Icinga 2 natively supports setting up multiple Icinga 2 instances in a cluster
to distribute work between those instances. Independent tasks (e.g. performing
service checks, sending notifications, updating the history database, etc.) are
implemented as components which can be loaded for each instance. Configuration
as well as program state is automatically replicated between instances.

In order to support using Icinga 2 in a partially trusted environment SSL is
used for all network communication between individual instances. Objects (like
hosts and services) can be grouped into security domains for which permissions
can be specified on a per-instance basis (so e.g. you can have a separate API
or checker instance for a specific domain).

Agent-based Checks
------------------

Traditionally most service checks have been performed actively, meaning that
check plugins are executed on the same server that is also running Icinga.
This works great for checking most network-based services, e.g. PING and HTTP.
However, there are a number of services which cannot be checked remotely either
because they are not network-based or because firewall settings or network
policies ("no unencrypted traffic") disallow accessing these services from the
network where Icinga is running.

To solve this problem two add-ons have emerged, namely NRPE and NSCA. NRPE
can be thought of as a light-weight remote shell which allows the execution
of a restricted set of commands while supporting some Nagios(TM)-specific
concepts like command timeouts. However unlike with the design of commonly used
protocols like SSH security in NRPE is merely an afterthought.

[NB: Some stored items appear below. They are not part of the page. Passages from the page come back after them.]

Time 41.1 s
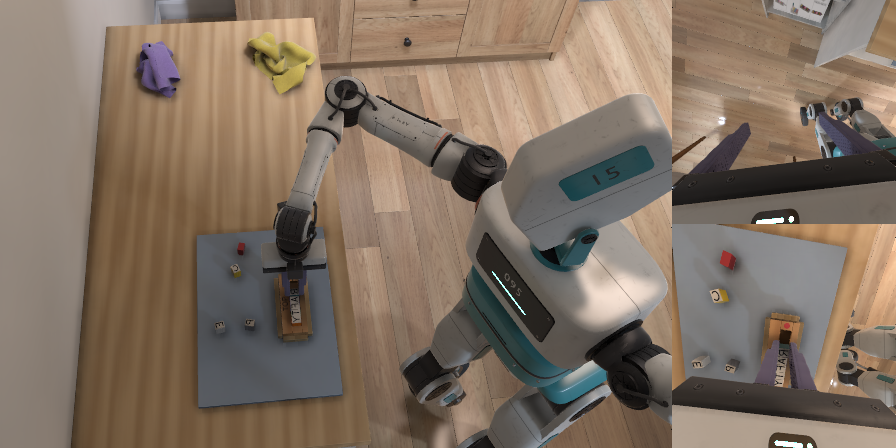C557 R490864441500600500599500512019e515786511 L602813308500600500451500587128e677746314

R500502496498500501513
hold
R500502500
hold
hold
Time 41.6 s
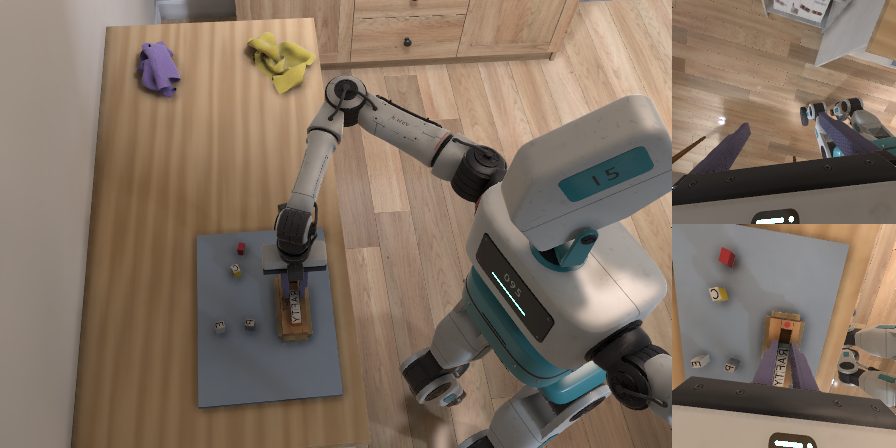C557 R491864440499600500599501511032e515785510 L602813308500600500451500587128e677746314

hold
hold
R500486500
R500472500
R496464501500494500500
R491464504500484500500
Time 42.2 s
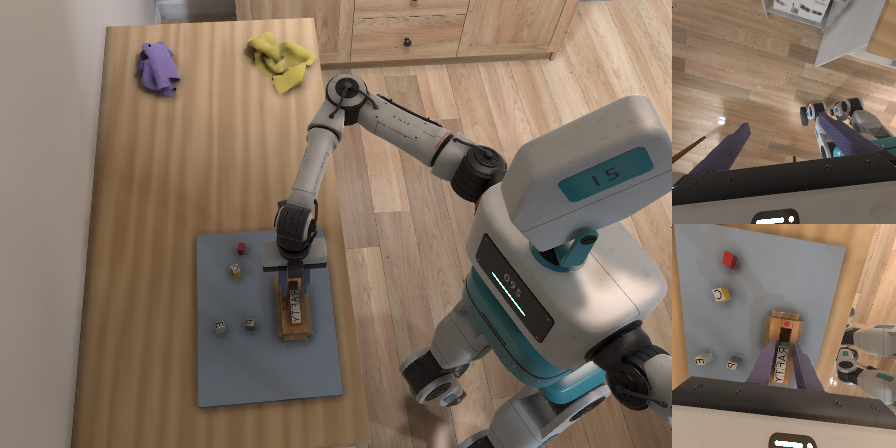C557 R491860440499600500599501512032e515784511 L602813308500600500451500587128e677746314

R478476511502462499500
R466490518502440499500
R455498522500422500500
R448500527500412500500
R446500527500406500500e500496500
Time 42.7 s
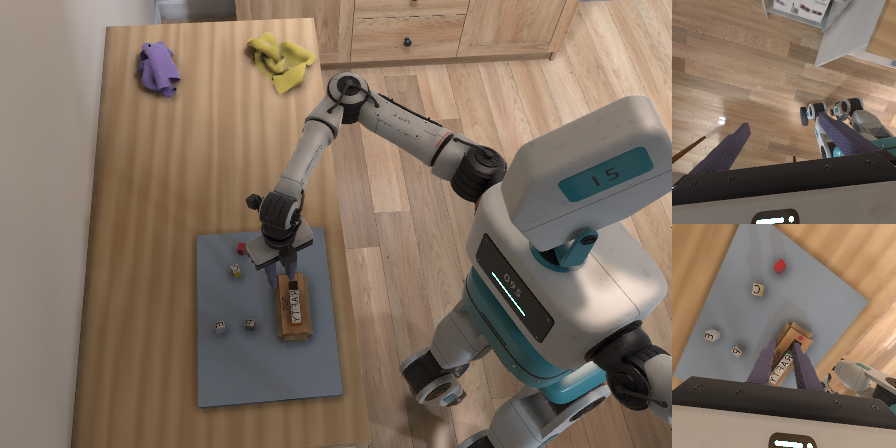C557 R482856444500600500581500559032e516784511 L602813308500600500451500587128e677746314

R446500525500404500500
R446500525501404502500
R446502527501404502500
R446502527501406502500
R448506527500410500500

In most monitoring setups all NRPE agents share the same secret key which is
embedded into the NRPE binary at compile time. This means that users can
extract this secret key from their NRPE agent binary and use it to query
sensitive monitoring information from other systems running the same NRPE
binary. NSCA has similar problems.

Based on Icinga 2's code for check execution there will be an agent which can
be used on *NIX as well as on Windows platforms. The agent will be using the
same configuration format like Icinga 2 itself and will support SSL and
IPv4/IPv6 to communicate with Icinga 2.

Business Processes
------------------

In most cases users don't care about the availability of individual services
but rather the aggregated state of multiple related services. For example one
might have a database cluster that is used for a web shop. For an end-user the
shop is available as long as at least one of the database servers is working.

Icinga 1.x does not have any support for business processes out of the box.
There are several add-ons which implement business process support for Icinga,
however none of those are well-integrated into Icinga.

Icinga 2 will have native support for business processes which are built right
into the core and can be configured in a similar manner to Nagios(TM)-style
checks. Users can define their own services based on business rules which can
be used as dependencies for other hosts or services.

Logging
-------

Icinga 2 supports file-based logged as well as syslog (on *NIX) and event log
(on Windows). Additionally Icinga 2 supports remote logging to a central Icinga
2 instance.